Jika alasan dari penundaan pemilu ini adalah karna ekonomi, maka
sebenarnya hal tersebut tidak perlu dikhawatirkan. Karena meskipun ekonomi
terpuruk oleh pandemi, situasinya telah membaik dan posisi ekonomi nasional
sedang menuju pertumbuhan yang sustain
dan secara berangsur-angsur dimungkinkan akan menuju ekonomi yang lebih kuat
pada tahun 2022 ini. Indikatornya, rata-rata pertumbuhan ekonomi Indonesia
tahun 2021 sudah bertahap membaik dibandingkan tahun sebelumnya. . Pemerintah
pun sudah sepakat untuk menerapkan era kenormalan baru. Sehingga belum bias
dikatakan bahwa Negara berada dalam status darurat ekonomi. Dan jika dikaji
dari situasi kita yang berada dalam masa pandemi, kita bisa berkaca dari Pilkada
pada tahun 2020, yang mana Pilkada tersebut tetap dapat dijalankan dengan
lancar
Prof Edy Suandi Hamid juga menyatakan bahwa gagasan penundaan
pemilu ini harus dijauhi dan dihindari.
Karena apabila dikaitkan situasi nasional sedang sulit keadaan sosial
dan ekonomi akibat pandemi Covid-19, menurut dia, kondisi saat ini jauh lebih
baik dengan saat krisis ekonomi 1998, 1999, dan 2008.
Maka dari penjelasan diatas dapat kita lihat bahwa isu penundaan
pemilu 2024 ini tidak memiliki urgensi yang jelas. Karena apabila dikaitkan
situasi nasional sedang sulit keadaan sosial dan ekonomi akibat pandemi
Covid-19, kondisi saat ini jauh lebih baik dengan saat krisis ekonomi 1998,
1999, dan 2008. Dan jika penundaan ini dilakukan hal tersebut bisa memicu tejadinya
instabilitas
nasional dan menimbulkan kontroversi di
berbagai pihak yang dapat menganggu ekonomi nasional. Dan memperpanjang masa
jabatan presiden merupakan suatu pengkhianatan konstitusi.
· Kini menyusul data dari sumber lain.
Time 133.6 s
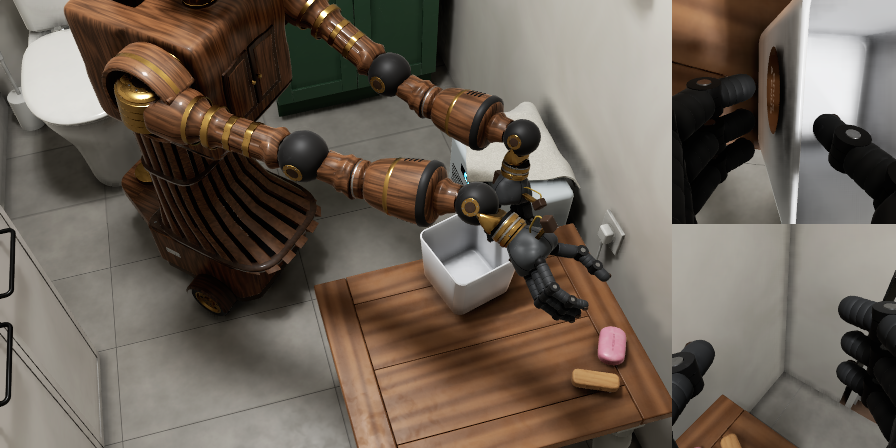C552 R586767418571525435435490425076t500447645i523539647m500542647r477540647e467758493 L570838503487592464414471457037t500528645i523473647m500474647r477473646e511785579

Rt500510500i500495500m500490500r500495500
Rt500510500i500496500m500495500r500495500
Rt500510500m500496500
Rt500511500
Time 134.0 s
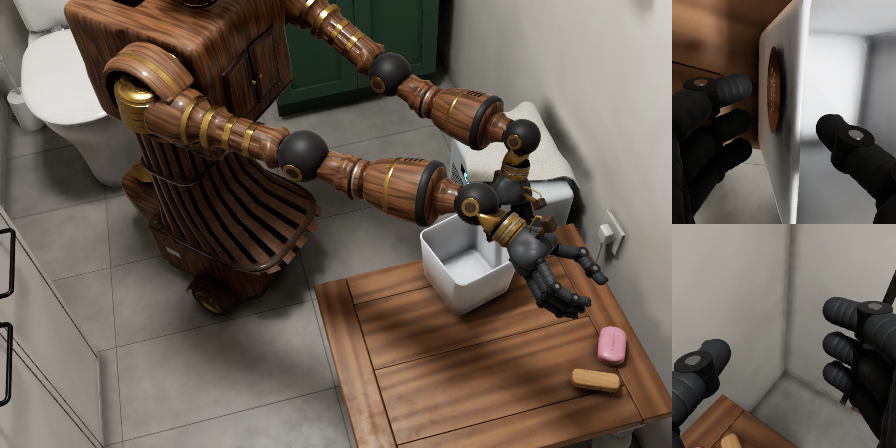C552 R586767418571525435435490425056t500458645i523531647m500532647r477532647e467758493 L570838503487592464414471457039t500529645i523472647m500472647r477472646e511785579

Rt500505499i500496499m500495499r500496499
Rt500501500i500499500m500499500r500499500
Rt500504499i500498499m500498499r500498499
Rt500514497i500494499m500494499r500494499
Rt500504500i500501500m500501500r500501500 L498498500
Pemilu tahun 2024
merupakan estafet kepemimpinan di level eksekutif dan legislatif demi lahirnya kebijakan kebijakan baru yang dapat
menunjang pertumbuhan dan perkembangan Negara ini, sehingga pemilu ini sangat
diperlukan meskipun dalam kondisi pandemi.
Jika penundaan pemilu ini tetap dilakukan maka hal itu artinya
kita mengulang kembali kenangan buruk yang terjadi di masa lampau yaitu
tepatnya sebelum reformasi yang sebenarnya tidak ingin kita rasakan kembali
pada saat ini. Kita justru butuh Pemilu untuk memastikan
keberlanjutan legitimasi para penyelenggara negara lewat proses yang
demokratis. Jangan sampai amanat reformasi itu dikorbankan untuk kepentingan pragmatis.